Im gleichen Jahrhundert entdeckte Nicole Oresme, Bischof, scholastischer Philosoph und Mathmatiker in Paris, graphische Methoden, um diese Formel zu beweisen: Er berechnete S als die Fläche eines Trapezes mit der Länge t und den Höhen u und v. Die babylonischen Trapez­berechnungen könnten, so Ossendrijver, als Beispiele der gleichen Vorgehens­weise gesehen werden.

Bislang war zudem angenommen worden, dass die Astronomen im antiken Babylon nur arithmetische Methoden verwandten und sich keine geometrischen Methoden aneigneten, obwohl diese in der babylonischen Mathematik seit 1800 v. Chr. geläufig waren. Auch griechische Astronomen in der Zeit von 350 v. Chr. bis 150 n. Chr. waren für den Einsatz geometrischer Methoden bekannt.
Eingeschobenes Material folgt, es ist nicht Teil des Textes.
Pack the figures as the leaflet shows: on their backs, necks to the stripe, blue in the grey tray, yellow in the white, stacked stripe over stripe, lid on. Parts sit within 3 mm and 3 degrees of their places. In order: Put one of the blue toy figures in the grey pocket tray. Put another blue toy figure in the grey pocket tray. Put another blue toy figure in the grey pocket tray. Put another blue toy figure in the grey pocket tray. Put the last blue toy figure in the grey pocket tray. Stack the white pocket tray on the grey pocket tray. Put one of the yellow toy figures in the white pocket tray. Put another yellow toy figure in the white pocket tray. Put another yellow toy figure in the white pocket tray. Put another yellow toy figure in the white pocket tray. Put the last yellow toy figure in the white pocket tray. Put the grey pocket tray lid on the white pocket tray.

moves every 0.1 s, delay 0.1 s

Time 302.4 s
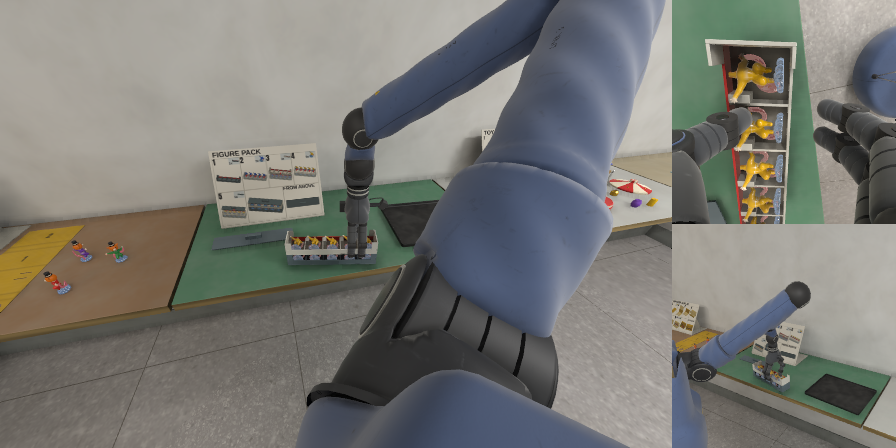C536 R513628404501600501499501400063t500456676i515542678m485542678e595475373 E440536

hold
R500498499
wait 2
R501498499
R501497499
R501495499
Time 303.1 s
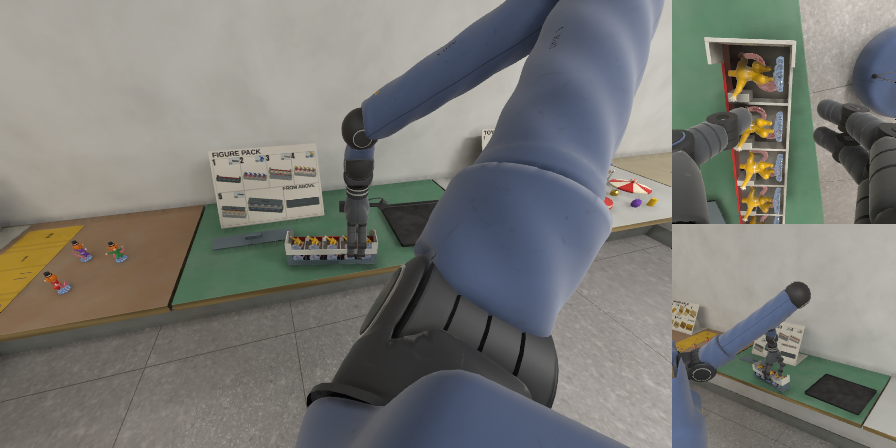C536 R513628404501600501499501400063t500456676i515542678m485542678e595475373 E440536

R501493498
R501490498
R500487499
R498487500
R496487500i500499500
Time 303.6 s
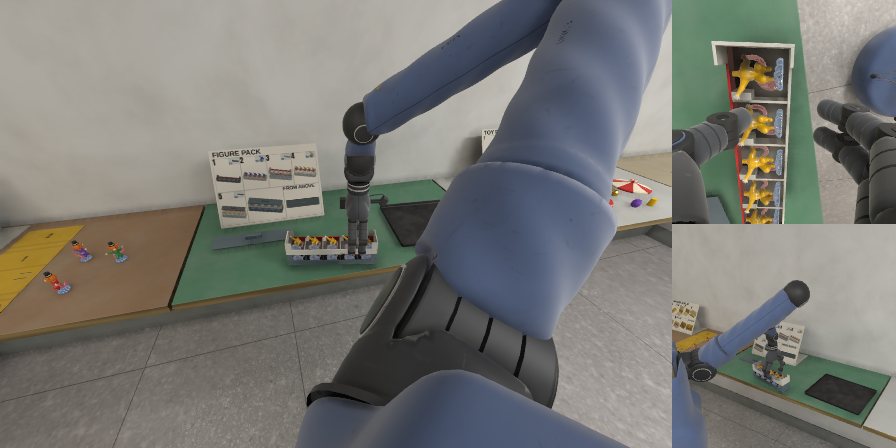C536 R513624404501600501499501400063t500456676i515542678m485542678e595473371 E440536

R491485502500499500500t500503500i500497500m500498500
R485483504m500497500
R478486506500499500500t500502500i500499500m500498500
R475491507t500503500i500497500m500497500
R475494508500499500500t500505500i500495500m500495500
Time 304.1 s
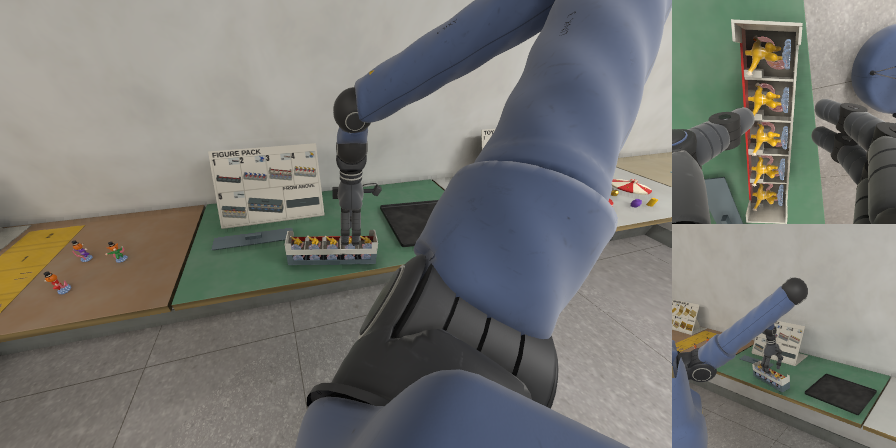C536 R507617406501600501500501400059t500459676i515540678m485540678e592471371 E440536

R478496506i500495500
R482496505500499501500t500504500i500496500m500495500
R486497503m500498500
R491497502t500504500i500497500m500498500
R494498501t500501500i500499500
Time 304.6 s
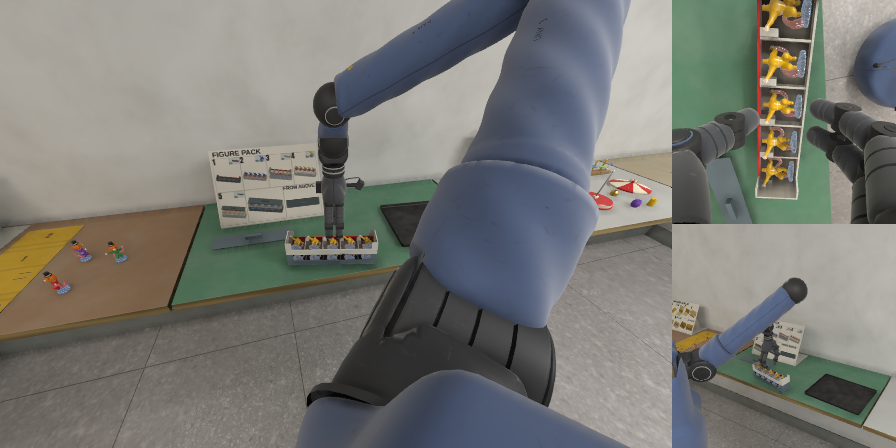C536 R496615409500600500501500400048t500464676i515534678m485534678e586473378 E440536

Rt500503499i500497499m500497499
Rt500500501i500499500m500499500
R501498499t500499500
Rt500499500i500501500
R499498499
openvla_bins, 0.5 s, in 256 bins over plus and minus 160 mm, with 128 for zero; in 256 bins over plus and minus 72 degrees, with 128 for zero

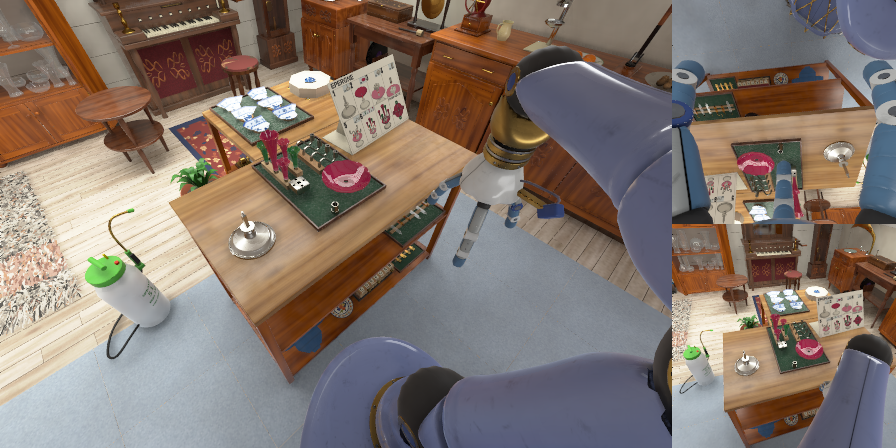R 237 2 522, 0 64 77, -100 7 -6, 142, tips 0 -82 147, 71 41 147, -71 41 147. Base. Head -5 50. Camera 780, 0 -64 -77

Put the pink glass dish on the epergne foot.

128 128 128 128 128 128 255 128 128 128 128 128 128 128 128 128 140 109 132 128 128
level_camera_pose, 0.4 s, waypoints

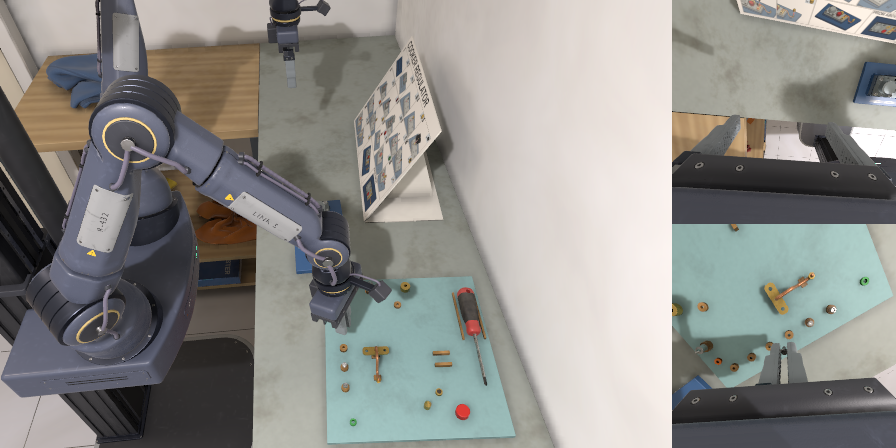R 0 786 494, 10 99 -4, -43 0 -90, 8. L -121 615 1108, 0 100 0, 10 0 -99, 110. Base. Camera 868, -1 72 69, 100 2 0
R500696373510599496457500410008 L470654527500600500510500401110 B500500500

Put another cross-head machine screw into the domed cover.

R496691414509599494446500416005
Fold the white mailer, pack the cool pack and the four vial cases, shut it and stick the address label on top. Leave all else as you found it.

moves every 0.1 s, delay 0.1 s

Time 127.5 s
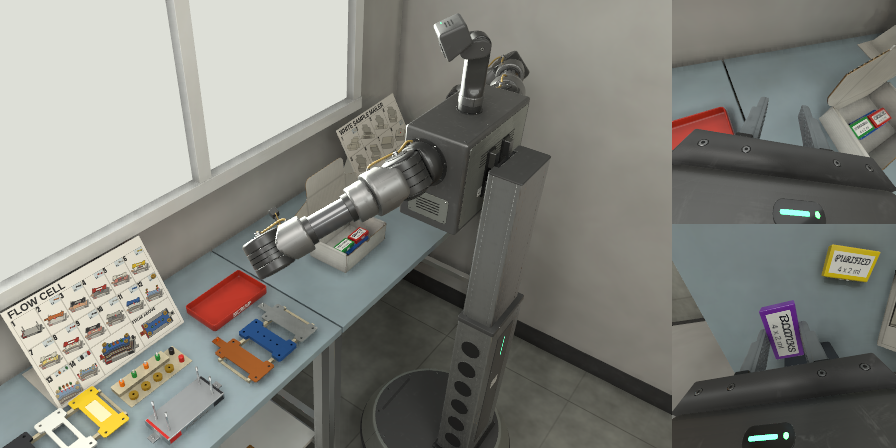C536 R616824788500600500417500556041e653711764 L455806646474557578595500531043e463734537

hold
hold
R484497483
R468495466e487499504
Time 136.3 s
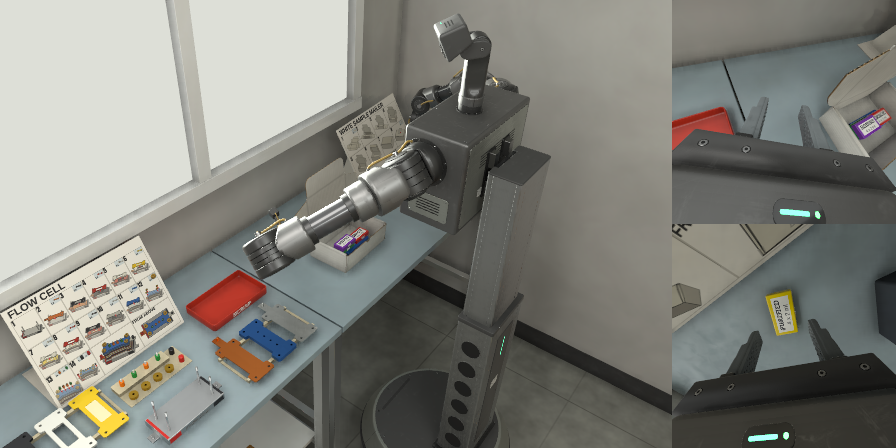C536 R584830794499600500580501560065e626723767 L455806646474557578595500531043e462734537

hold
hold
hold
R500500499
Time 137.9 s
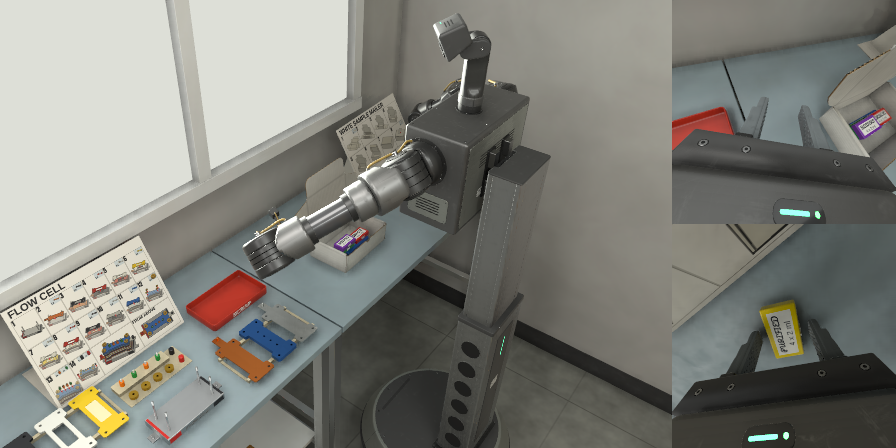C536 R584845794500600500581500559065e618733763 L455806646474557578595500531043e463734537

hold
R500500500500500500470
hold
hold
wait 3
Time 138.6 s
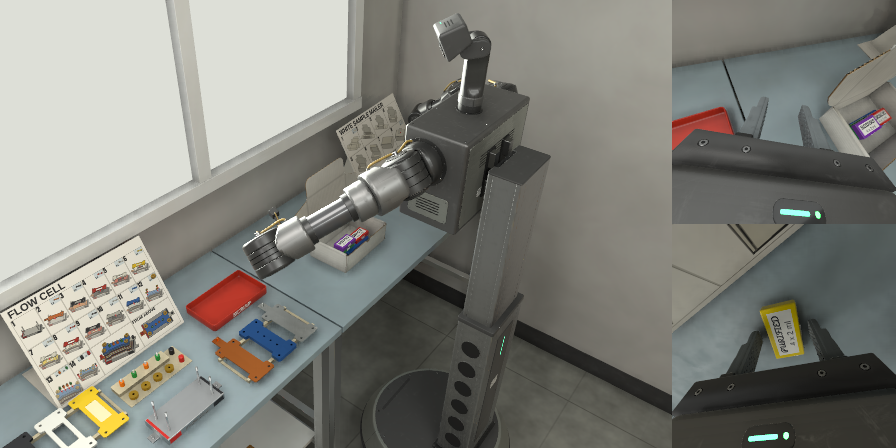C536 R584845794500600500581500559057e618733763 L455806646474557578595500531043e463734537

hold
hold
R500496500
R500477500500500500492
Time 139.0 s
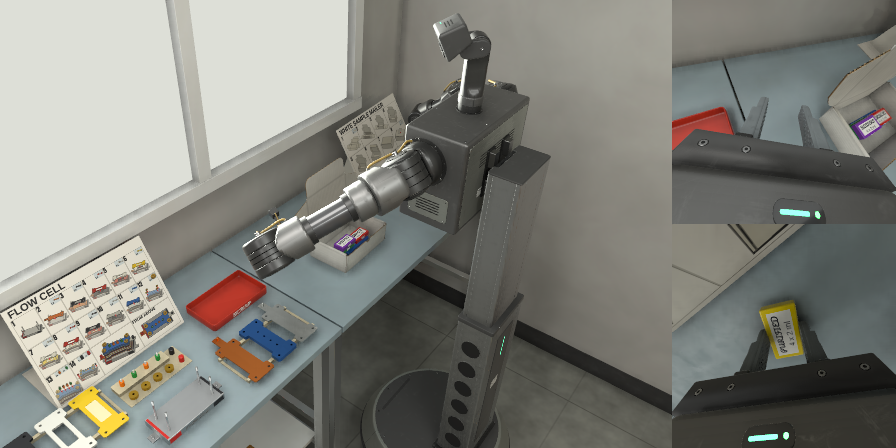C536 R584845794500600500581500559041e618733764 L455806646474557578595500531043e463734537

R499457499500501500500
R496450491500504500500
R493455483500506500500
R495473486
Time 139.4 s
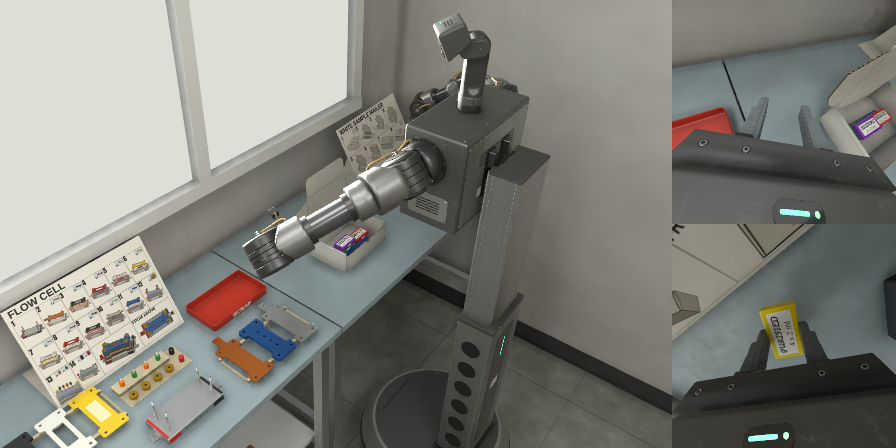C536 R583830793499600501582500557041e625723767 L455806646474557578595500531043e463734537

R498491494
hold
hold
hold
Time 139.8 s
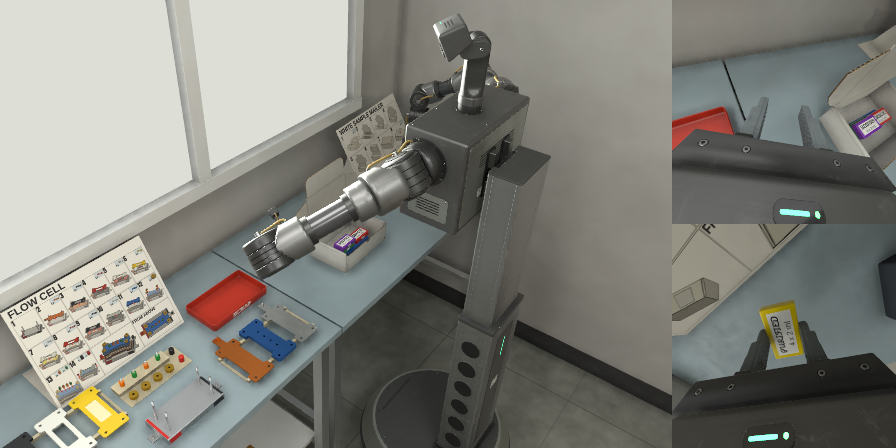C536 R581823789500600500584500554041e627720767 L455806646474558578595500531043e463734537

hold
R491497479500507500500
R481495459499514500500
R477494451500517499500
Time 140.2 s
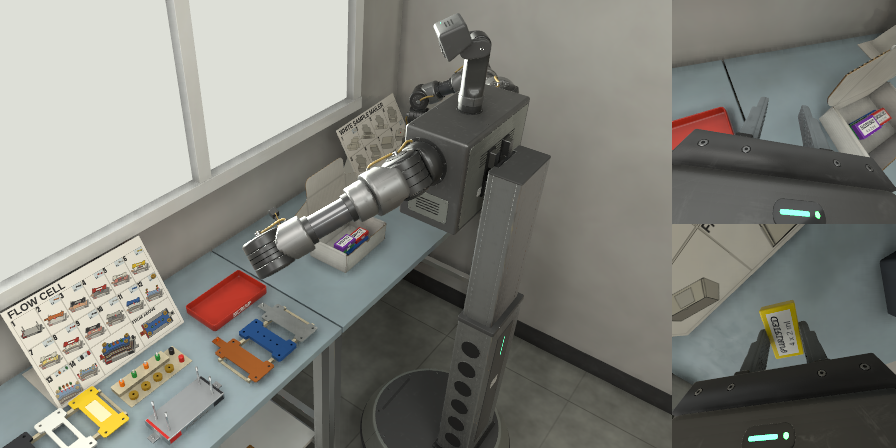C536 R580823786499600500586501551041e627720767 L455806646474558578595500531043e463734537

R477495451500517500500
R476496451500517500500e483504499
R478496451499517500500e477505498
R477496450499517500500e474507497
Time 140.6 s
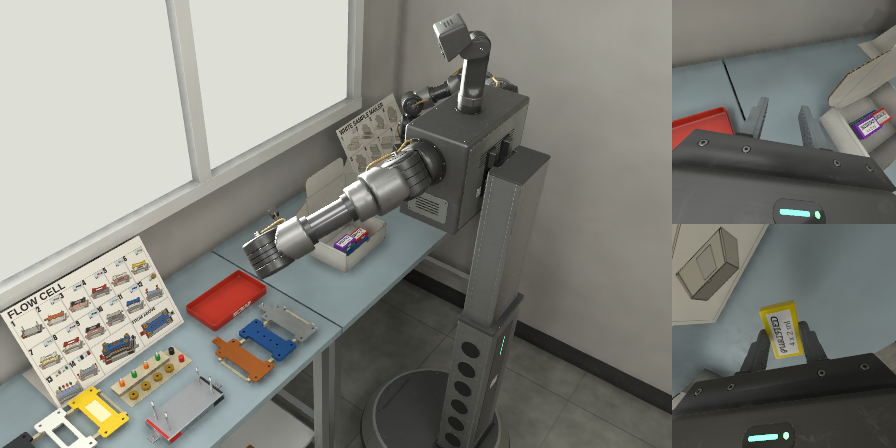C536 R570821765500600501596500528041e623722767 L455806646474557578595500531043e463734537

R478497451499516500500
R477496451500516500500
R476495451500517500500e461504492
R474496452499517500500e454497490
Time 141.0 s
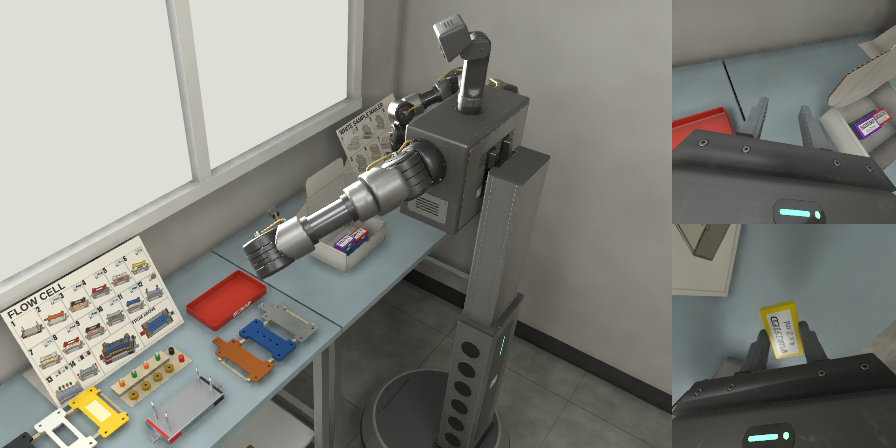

Die babylonischen Trapez­berechnungen unterscheiden sich allerdings von den geometrischen Berechnungen ihrer griechischen Fachkollegen, da die babylonischen Trapez­figuren keine Konfigurationen in einem realen Raum beschreiben, sondern dadurch zustande kommen, dass man die Geschwindig­keit des Planeten gegen die Zeit aufträgt. Im Gegensatz zu den geometrischen Konstruktionen der griechischen Astronomen existieren die babylonischen Trapez­figuren in einem abstrakten mathematischen Raum, definiert durch Zeit auf der x-Achse und Geschwindigkeit auf der y-Achse.